Banking News – The Securities Board of Nepal (SEBON) has placed corporate bonds at the center of its newly unveiled Capital Market Development Roadmap 2083, aiming to build a deeper, more diversified, and investment-friendly capital market while offering investors a reliable alternative to the stock market.

According to the roadmap, corporate bonds will play a key role in helping the private sector raise long-term capital while expanding investment opportunities beyond traditional equity trading.
A corporate bond is a debt instrument issued by companies to raise funds from investors for purposes such as business expansion, new projects, and capital financing. SEBON believes strengthening the bond market will provide investors with a more stable investment option alongside shares.
Although Nepal’s capital market is currently dominated by equity trading, the regulator noted that the corporate bond market remains in its early stages. SEBON said expanding the institutional debt market is essential to reduce the economy’s heavy reliance on the banking sector for long-term financing.
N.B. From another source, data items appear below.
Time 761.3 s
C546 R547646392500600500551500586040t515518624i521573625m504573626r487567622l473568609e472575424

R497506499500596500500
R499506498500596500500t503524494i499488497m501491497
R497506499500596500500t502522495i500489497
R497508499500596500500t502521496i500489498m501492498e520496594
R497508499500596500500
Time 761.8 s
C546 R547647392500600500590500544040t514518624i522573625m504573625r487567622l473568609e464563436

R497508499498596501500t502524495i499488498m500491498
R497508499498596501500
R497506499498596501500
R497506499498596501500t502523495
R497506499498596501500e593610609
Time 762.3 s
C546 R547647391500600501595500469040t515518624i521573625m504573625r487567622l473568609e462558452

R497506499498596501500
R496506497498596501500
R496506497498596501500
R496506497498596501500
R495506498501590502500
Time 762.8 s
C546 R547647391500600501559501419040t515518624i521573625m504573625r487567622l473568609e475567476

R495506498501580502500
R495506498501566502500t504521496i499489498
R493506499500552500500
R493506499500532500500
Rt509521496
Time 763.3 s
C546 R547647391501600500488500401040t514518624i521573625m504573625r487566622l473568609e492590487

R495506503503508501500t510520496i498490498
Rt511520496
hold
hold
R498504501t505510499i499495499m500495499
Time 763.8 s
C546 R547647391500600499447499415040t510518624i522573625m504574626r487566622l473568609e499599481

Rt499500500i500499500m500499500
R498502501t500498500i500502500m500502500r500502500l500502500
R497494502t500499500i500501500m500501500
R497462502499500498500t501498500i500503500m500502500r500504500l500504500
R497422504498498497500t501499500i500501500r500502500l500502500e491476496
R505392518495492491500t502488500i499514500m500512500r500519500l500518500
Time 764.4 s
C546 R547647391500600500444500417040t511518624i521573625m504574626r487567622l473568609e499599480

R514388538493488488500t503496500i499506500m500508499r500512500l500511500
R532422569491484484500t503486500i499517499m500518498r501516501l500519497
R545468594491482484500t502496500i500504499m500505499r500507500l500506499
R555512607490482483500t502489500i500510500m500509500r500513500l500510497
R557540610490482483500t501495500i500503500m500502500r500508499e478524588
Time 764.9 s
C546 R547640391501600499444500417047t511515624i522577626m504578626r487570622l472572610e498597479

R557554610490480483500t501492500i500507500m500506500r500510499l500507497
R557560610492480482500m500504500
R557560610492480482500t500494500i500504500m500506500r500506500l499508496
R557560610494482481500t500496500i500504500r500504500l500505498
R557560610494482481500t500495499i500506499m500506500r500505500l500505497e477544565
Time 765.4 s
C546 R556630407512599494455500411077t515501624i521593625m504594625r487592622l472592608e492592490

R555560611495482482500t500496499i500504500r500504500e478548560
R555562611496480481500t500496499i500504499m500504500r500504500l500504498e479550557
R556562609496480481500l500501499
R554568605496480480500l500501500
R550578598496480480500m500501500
Under the roadmap, SEBON has set a target of increasing the corporate bond market’s share to around 20 percent of Nepal’s total capital market by 2036.
The board also plans to gradually introduce additional financial instruments, including mutual funds, green bonds, and municipal bonds, to broaden the country’s investment landscape.
SEBON said Nepal’s capital market should evolve beyond being solely a platform for share trading and become an effective channel for mobilizing long-term investment into productive sectors. It believes a stronger corporate bond market will support financing for hydropower, infrastructure, manufacturing, information technology, and other long-term development projects.
The roadmap further outlines plans to boost secondary market trading of bonds, increase the participation of institutional investors, and introduce necessary regulatory reforms to facilitate the orderly expansion of the bond market.
According to the board, a well-developed corporate bond market will enable companies in industry, commerce, and infrastructure to access long-term funding through the capital market while reducing dependence on bank lending.
SEBON also noted that corporate bonds generally offer more stable returns than equities, making them a suitable investment option for investors seeking to reduce exposure to the volatility of the stock market.